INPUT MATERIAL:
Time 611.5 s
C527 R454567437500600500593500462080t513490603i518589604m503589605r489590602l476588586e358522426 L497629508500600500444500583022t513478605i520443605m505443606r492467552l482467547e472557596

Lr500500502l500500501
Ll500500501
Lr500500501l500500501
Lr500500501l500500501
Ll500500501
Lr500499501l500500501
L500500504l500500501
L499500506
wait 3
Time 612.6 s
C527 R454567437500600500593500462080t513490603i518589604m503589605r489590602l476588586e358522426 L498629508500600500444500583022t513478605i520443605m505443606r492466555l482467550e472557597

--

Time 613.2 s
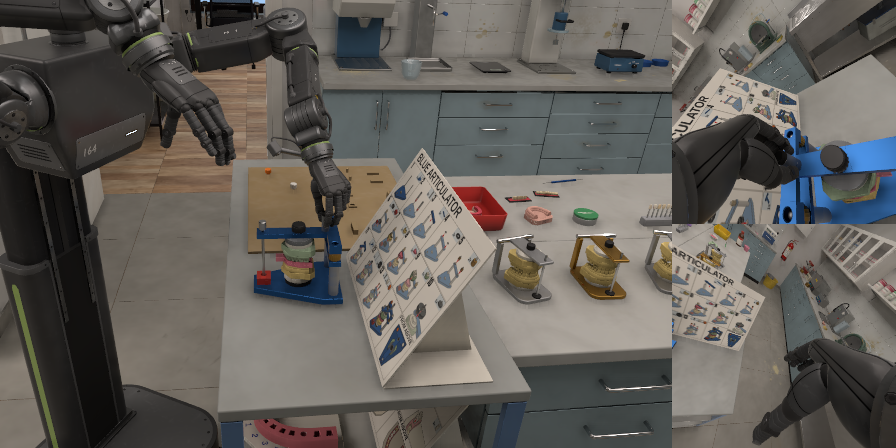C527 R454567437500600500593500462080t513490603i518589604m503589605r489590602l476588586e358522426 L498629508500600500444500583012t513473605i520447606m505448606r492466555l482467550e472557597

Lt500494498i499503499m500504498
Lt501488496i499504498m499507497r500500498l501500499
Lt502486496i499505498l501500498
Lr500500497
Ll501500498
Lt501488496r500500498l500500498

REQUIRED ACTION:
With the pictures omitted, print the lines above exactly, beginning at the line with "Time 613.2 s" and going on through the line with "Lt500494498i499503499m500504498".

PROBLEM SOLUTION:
Time 613.2 s
C527 R454567437500600500593500462080t513490603i518589604m503589605r489590602l476588586e358522426 L498629508500600500444500583012t513473605i520447606m505448606r492466555l482467550e472557597

Lt500494498i499503499m500504498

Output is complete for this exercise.